Priors for Bernoulli GLMM


I am looking for a good resource/a tutorial on building informative priors - I have data consisting of Presence/Absence outcomes for a certain bacteria. I have two different types of sample types and am interested in evaluating whether this bacteria is more likely to appear in one sample than the other. I have access to data that could help me build an informative prior for the intercept but I’m 1. not sure on the exact steps for doing this and 2. would like to be able to point to a (preferably) well-regarded academic work as the basis for my methodology. I apologize if this is a simple question or if this has been answered elsewhere - I’ve been looking but can’t seem to find a paper or tutorial that goes in depth on using other data to build informative priors. I’m pretty new to the Bayesian world so please also point out if there’s something majorly wrong in my understanding of the above. Any help, guidance, or advice would be greatly appreciated!


Hi. Do you have some example or simulated data? And do you already have a model in mind? Are you using R or python? There are a few R packages like rstanarm, brms, and rstan that can run models like this.

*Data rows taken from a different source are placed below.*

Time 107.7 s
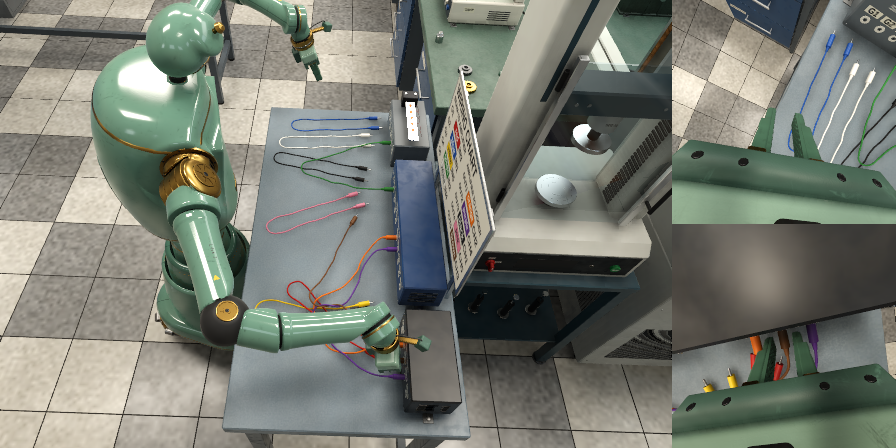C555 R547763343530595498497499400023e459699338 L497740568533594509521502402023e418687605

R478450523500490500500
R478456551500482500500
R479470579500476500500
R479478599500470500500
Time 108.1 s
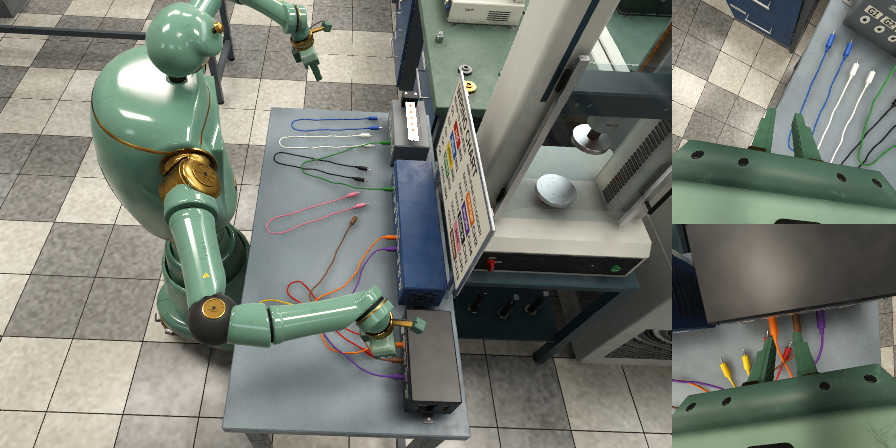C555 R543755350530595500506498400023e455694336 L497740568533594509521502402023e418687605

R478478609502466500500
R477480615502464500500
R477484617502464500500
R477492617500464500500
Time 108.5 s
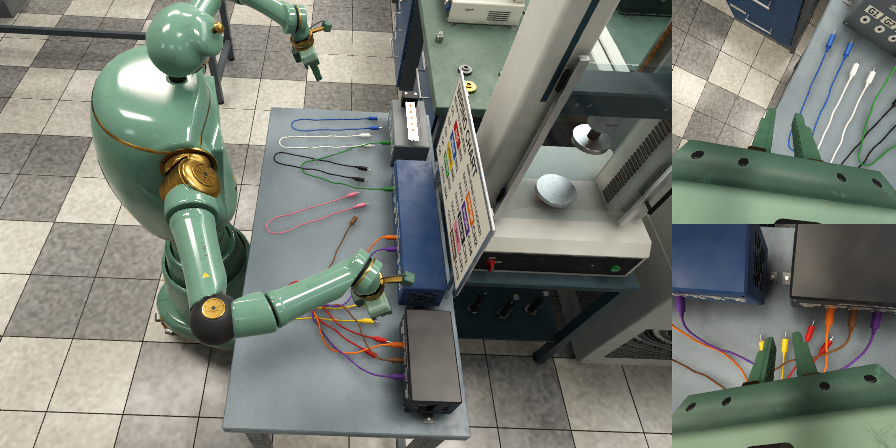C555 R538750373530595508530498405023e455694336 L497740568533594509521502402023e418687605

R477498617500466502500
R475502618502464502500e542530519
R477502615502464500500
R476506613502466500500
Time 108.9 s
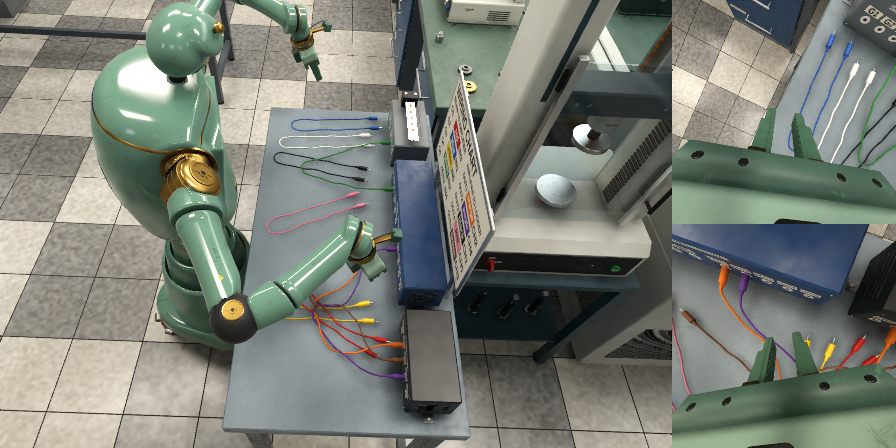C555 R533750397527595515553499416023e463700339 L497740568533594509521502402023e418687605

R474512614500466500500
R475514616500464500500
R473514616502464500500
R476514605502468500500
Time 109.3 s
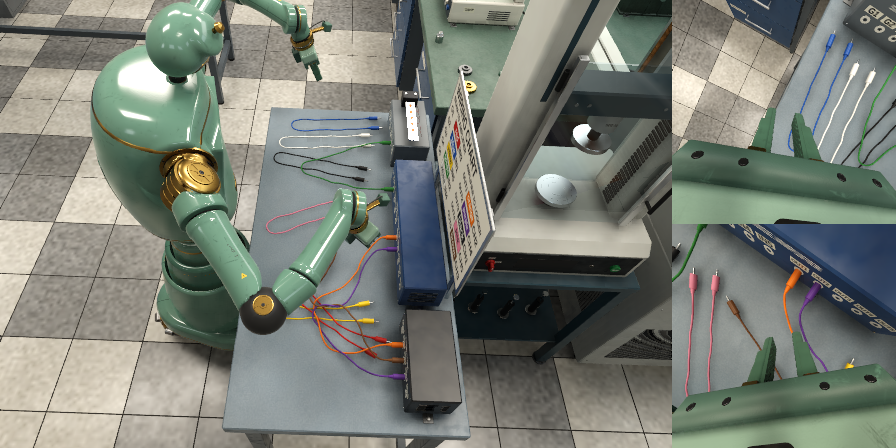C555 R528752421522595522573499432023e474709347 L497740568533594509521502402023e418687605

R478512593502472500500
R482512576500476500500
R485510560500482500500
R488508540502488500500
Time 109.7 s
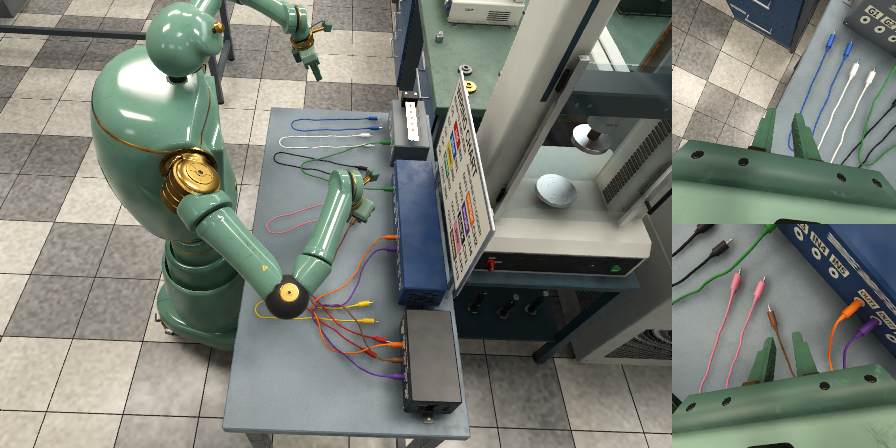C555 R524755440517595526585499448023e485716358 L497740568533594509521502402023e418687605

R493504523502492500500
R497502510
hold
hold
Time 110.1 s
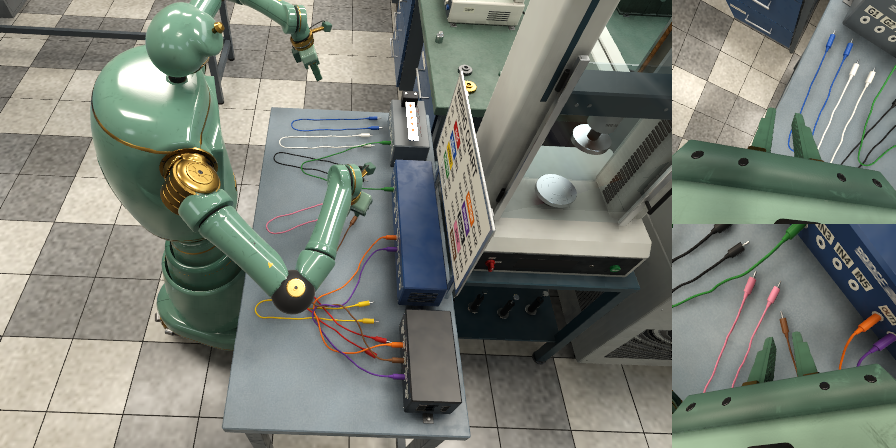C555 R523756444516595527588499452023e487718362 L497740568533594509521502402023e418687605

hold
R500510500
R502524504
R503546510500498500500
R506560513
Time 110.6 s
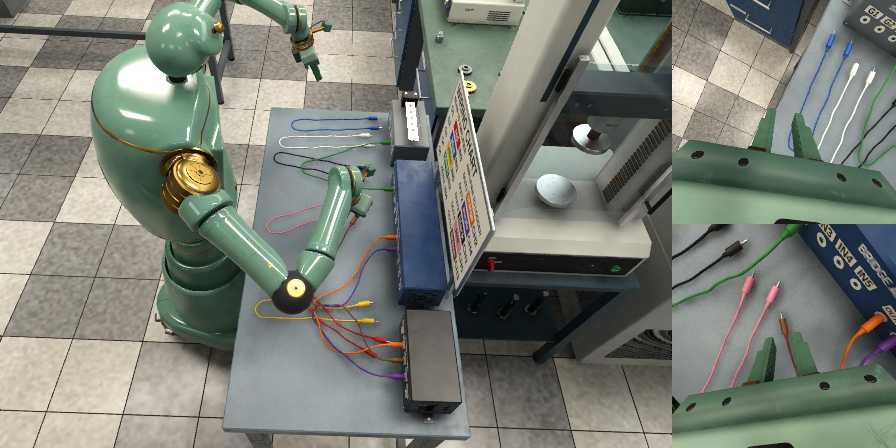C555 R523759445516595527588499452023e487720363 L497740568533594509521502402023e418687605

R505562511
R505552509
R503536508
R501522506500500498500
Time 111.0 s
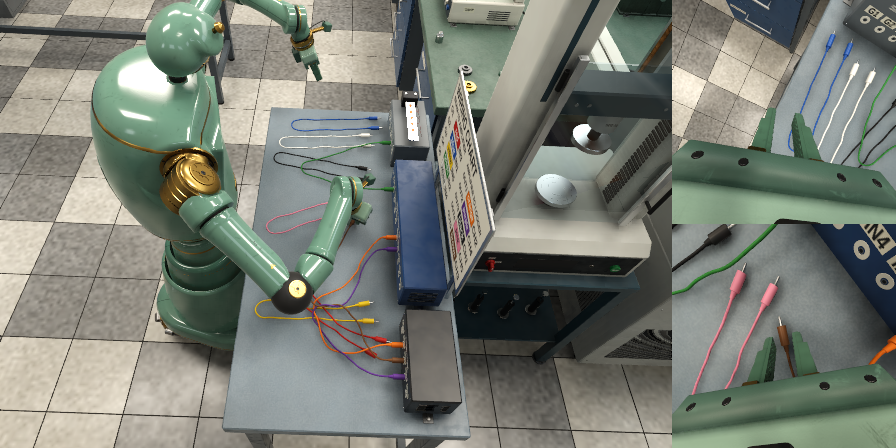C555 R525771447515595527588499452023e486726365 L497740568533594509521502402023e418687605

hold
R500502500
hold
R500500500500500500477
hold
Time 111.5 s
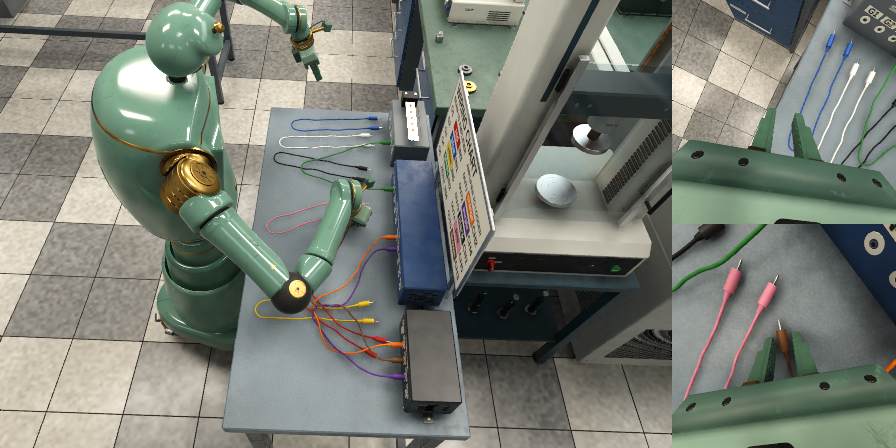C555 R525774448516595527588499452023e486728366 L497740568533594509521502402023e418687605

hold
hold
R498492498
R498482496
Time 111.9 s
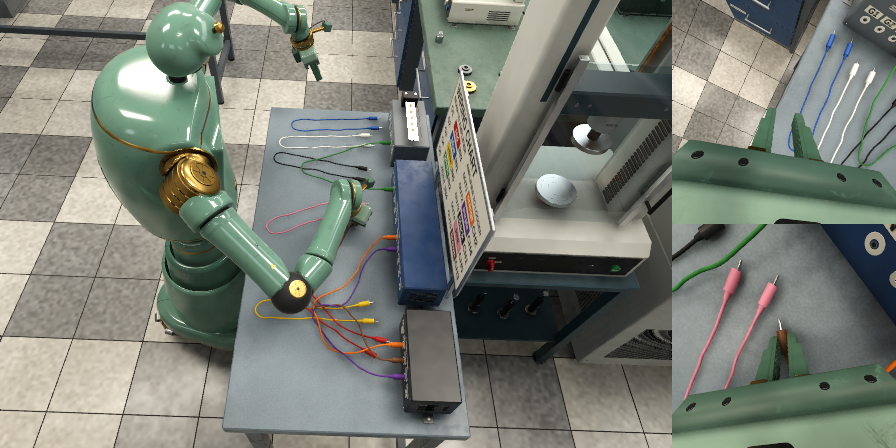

Hello, thank you for taking the time to help me. I’m using the brms package in R -

The data consists of binary outcomes (present/absent) from cultured environmental samples. At each sampling location, multiple environmental samples were taken and the question of interest is whether certain environmental substrates yield higher rates of this organism than others. Therefore the model would be a GLMM, with presence/absence of the organism as the explanatory variable, sample type as the explanatory and sampling location as the grouping factor/random effect. I have access to a broad survey across a larger sampling region which would be helpful in determining an informative prior on the intercept (i.e - the baseline chance of getting a positive result from a generic sample) but I’m not sure how to translate that into a prior. I was wondering whether any resources or tutorial existed for crafting informative priors from prior analyses (most resources I’ve found just mention that its possible rather than detail the process)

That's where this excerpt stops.